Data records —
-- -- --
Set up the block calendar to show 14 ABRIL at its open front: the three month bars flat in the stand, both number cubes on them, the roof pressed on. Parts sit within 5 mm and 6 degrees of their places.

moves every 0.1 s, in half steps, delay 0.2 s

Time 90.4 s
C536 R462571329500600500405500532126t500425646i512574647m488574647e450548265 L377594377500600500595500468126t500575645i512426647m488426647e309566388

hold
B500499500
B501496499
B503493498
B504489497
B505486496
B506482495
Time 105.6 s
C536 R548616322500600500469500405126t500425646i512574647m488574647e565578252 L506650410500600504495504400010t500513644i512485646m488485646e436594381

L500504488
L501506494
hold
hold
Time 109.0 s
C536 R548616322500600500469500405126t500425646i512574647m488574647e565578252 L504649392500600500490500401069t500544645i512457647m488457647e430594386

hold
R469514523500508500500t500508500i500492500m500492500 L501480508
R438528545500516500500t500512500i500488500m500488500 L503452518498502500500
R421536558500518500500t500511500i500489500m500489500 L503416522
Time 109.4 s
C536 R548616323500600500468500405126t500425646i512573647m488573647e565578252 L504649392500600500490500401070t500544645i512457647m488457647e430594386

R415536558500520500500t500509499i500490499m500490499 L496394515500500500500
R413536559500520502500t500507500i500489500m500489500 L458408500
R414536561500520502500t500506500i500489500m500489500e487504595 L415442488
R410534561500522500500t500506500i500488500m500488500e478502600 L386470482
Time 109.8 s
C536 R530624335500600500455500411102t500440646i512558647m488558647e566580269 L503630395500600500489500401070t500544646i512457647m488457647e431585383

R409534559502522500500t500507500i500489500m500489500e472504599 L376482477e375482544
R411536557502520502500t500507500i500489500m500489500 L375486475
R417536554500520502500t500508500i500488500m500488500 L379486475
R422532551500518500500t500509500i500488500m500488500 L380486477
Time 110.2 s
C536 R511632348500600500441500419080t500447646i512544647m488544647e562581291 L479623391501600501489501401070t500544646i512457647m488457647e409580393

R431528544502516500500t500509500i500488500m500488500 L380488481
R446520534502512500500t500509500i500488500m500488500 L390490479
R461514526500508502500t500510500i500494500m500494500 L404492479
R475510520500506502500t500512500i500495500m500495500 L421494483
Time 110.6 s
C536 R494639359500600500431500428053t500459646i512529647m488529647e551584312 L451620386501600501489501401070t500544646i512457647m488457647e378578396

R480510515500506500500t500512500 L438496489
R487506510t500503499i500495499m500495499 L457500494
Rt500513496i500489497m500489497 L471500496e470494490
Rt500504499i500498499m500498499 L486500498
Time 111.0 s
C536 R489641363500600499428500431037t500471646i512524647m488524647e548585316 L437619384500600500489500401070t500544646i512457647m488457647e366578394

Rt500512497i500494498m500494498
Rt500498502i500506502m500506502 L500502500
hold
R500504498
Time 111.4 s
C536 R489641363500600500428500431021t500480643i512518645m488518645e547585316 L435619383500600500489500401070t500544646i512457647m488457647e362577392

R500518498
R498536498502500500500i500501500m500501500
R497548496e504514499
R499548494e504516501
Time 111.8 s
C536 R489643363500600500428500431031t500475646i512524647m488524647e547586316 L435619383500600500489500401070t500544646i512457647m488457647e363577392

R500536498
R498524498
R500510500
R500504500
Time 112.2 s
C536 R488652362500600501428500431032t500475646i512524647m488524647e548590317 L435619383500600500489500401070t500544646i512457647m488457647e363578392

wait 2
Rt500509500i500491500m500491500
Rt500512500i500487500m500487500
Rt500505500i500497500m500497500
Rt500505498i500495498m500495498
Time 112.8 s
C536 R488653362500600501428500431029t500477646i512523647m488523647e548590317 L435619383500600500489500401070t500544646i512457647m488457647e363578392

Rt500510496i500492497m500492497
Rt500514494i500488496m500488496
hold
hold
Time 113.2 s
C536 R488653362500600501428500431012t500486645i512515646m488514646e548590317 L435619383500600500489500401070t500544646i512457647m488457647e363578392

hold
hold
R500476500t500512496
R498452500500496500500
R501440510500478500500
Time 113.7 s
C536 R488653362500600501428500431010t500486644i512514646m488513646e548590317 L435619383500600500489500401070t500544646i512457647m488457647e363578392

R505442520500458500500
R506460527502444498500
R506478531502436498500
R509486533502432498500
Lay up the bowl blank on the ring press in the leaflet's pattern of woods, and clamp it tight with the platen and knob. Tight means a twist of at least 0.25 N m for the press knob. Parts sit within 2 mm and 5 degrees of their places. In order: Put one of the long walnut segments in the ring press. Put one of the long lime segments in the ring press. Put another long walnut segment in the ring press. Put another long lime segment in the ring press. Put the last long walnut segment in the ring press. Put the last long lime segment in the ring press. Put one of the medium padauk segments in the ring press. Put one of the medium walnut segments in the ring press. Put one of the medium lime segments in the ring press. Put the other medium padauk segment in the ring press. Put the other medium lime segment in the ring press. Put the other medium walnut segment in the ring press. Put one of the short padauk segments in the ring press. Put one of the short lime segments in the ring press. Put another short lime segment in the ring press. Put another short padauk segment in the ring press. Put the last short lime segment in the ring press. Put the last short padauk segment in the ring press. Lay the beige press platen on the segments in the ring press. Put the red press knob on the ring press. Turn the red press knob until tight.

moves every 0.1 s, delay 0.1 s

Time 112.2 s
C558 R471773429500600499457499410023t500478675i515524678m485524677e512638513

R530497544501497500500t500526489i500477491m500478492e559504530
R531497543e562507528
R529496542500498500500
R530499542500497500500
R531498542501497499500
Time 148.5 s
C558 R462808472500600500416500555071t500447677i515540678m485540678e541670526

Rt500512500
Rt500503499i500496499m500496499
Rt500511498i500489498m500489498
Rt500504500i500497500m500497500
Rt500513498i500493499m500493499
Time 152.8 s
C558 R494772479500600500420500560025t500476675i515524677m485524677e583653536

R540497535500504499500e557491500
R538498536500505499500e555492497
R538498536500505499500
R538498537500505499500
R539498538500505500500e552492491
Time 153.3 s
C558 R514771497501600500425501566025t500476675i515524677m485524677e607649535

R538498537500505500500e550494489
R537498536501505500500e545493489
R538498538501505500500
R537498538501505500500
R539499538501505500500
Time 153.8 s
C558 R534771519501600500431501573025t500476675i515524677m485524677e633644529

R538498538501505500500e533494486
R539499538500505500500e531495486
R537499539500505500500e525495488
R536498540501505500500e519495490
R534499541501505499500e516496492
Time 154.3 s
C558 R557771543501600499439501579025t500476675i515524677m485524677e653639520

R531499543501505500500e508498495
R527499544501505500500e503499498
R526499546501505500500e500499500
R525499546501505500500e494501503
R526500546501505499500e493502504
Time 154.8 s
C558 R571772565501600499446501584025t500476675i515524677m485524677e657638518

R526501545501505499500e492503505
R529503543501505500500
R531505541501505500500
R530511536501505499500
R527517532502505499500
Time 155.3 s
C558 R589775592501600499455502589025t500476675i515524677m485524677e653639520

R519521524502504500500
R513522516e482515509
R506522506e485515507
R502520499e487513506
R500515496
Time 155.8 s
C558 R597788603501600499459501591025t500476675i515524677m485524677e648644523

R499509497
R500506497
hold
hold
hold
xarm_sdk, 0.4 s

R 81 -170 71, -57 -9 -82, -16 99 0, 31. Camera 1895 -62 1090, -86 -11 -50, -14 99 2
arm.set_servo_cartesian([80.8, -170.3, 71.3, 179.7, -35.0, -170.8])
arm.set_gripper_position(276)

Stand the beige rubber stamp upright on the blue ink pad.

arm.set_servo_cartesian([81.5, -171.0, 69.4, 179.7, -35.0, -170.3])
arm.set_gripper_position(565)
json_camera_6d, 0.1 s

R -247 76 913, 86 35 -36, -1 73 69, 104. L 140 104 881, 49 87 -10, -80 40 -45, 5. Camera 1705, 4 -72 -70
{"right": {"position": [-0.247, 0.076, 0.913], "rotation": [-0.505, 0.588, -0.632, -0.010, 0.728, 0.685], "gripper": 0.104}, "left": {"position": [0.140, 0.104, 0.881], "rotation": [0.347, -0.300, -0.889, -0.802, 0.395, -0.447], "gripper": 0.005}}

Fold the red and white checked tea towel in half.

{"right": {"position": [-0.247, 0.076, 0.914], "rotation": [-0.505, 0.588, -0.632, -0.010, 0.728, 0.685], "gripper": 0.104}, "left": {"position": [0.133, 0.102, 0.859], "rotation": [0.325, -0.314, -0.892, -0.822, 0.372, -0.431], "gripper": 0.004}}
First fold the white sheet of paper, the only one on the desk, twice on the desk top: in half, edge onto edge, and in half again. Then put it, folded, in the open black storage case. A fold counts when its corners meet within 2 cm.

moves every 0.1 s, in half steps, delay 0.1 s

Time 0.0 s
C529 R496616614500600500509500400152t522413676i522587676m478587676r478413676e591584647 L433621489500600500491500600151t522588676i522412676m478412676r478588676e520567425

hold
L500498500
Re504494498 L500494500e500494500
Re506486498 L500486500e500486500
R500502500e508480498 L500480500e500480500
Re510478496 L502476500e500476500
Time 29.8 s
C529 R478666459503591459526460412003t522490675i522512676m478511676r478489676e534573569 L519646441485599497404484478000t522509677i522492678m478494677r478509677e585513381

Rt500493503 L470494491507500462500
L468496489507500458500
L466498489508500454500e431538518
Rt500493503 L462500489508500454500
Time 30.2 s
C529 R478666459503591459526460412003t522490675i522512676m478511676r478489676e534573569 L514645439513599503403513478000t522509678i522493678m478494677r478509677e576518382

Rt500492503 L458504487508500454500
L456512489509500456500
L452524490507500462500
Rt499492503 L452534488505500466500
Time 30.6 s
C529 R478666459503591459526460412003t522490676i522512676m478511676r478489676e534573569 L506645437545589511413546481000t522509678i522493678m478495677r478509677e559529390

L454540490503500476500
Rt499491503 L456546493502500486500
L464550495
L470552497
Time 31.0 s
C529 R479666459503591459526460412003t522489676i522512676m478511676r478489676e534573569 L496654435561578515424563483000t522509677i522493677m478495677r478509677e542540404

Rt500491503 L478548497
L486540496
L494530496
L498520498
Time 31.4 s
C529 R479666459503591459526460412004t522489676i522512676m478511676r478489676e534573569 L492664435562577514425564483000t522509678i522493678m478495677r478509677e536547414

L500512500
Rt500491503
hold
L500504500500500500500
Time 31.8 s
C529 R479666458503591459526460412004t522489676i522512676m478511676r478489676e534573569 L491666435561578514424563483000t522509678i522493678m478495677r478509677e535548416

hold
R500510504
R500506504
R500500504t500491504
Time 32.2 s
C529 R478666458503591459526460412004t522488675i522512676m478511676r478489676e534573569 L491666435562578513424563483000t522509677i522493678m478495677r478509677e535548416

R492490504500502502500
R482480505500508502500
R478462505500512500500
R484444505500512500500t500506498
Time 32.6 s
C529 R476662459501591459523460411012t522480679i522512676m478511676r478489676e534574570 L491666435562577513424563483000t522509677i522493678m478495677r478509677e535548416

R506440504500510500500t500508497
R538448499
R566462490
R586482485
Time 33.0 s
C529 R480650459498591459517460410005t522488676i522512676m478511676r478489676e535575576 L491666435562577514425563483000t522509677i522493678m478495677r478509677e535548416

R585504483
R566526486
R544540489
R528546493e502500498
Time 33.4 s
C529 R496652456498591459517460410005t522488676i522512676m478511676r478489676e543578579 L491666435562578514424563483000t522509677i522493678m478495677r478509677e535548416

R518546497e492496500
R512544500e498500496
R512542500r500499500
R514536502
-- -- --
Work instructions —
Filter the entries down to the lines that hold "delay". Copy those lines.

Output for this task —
moves every 0.1 s, in half steps, delay 0.2 s
moves every 0.1 s, delay 0.1 s
moves every 0.1 s, in half steps, delay 0.1 s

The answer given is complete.